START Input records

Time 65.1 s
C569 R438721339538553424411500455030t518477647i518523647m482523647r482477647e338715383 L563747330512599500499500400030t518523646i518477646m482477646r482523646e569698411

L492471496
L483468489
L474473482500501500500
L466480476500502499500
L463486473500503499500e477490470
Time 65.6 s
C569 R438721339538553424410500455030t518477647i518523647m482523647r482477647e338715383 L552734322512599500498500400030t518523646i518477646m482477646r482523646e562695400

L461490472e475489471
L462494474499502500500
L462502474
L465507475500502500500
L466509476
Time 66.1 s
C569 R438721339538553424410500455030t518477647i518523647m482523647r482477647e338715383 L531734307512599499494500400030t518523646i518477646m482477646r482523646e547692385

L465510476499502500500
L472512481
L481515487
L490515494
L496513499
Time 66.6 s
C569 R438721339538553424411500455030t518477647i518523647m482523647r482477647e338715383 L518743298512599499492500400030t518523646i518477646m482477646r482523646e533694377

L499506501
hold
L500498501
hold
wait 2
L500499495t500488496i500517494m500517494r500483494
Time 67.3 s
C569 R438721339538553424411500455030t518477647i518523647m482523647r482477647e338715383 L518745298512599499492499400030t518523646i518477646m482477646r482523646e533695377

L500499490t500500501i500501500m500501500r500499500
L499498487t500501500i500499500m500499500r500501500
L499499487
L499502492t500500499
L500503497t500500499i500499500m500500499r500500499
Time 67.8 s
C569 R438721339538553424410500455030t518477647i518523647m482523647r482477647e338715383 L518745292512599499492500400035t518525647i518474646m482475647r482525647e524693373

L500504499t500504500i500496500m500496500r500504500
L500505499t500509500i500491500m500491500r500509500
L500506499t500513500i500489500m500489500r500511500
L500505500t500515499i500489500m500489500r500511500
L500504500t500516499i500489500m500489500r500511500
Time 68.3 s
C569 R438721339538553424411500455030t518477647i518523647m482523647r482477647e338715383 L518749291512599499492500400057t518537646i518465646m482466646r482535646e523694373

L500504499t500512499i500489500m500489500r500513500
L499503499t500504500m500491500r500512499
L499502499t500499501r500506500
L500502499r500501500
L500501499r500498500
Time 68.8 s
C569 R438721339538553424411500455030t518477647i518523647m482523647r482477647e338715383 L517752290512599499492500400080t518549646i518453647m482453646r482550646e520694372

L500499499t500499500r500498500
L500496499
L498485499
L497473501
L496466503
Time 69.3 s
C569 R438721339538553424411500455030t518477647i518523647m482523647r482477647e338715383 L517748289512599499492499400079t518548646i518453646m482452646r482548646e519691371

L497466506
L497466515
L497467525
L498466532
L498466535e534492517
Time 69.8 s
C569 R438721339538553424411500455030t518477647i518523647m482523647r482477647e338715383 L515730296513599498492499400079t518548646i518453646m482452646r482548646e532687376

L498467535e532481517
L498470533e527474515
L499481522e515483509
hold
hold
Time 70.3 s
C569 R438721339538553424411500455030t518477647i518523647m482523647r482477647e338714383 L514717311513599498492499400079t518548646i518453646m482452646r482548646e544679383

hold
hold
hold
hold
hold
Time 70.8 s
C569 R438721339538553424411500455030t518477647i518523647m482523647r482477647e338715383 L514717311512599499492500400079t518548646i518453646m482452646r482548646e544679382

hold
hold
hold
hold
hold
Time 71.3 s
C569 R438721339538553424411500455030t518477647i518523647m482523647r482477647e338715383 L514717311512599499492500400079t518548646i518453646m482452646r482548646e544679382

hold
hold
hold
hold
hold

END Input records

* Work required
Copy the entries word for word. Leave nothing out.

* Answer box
Time 65.1 s
C569 R438721339538553424411500455030t518477647i518523647m482523647r482477647e338715383 L563747330512599500499500400030t518523646i518477646m482477646r482523646e569698411

L492471496
L483468489
L474473482500501500500
L466480476500502499500
L463486473500503499500e477490470
Time 65.6 s
C569 R438721339538553424410500455030t518477647i518523647m482523647r482477647e338715383 L552734322512599500498500400030t518523646i518477646m482477646r482523646e562695400

L461490472e475489471
L462494474499502500500
L462502474
L465507475500502500500
L466509476
Time 66.1 s
C569 R438721339538553424410500455030t518477647i518523647m482523647r482477647e338715383 L531734307512599499494500400030t518523646i518477646m482477646r482523646e547692385

L465510476499502500500
L472512481
L481515487
L490515494
L496513499
Time 66.6 s
C569 R438721339538553424411500455030t518477647i518523647m482523647r482477647e338715383 L518743298512599499492500400030t518523646i518477646m482477646r482523646e533694377

L499506501
hold
L500498501
hold
wait 2
L500499495t500488496i500517494m500517494r500483494
Time 67.3 s
C569 R438721339538553424411500455030t518477647i518523647m482523647r482477647e338715383 L518745298512599499492499400030t518523646i518477646m482477646r482523646e533695377

L500499490t500500501i500501500m500501500r500499500
L499498487t500501500i500499500m500499500r500501500
L499499487
L499502492t500500499
L500503497t500500499i500499500m500500499r500500499
Time 67.8 s
C569 R438721339538553424410500455030t518477647i518523647m482523647r482477647e338715383 L518745292512599499492500400035t518525647i518474646m482475647r482525647e524693373

L500504499t500504500i500496500m500496500r500504500
L500505499t500509500i500491500m500491500r500509500
L500506499t500513500i500489500m500489500r500511500
L500505500t500515499i500489500m500489500r500511500
L500504500t500516499i500489500m500489500r500511500
Time 68.3 s
C569 R438721339538553424411500455030t518477647i518523647m482523647r482477647e338715383 L518749291512599499492500400057t518537646i518465646m482466646r482535646e523694373

L500504499t500512499i500489500m500489500r500513500
L499503499t500504500m500491500r500512499
L499502499t500499501r500506500
L500502499r500501500
L500501499r500498500
Time 68.8 s
C569 R438721339538553424411500455030t518477647i518523647m482523647r482477647e338715383 L517752290512599499492500400080t518549646i518453647m482453646r482550646e520694372

L500499499t500499500r500498500
L500496499
L498485499
L497473501
L496466503
Time 69.3 s
C569 R438721339538553424411500455030t518477647i518523647m482523647r482477647e338715383 L517748289512599499492499400079t518548646i518453646m482452646r482548646e519691371

L497466506
L497466515
L497467525
L498466532
L498466535e534492517
Time 69.8 s
C569 R438721339538553424411500455030t518477647i518523647m482523647r482477647e338715383 L515730296513599498492499400079t518548646i518453646m482452646r482548646e532687376

L498467535e532481517
L498470533e527474515
L499481522e515483509
hold
hold
Time 70.3 s
C569 R438721339538553424411500455030t518477647i518523647m482523647r482477647e338714383 L514717311513599498492499400079t518548646i518453646m482452646r482548646e544679383

hold
hold
hold
hold
hold
Time 70.8 s
C569 R438721339538553424411500455030t518477647i518523647m482523647r482477647e338715383 L514717311512599499492500400079t518548646i518453646m482452646r482548646e544679382

hold
hold
hold
hold
hold
Time 71.3 s
C569 R438721339538553424411500455030t518477647i518523647m482523647r482477647e338715383 L514717311512599499492500400079t518548646i518453646m482452646r482548646e544679382

hold
hold
hold
hold
hold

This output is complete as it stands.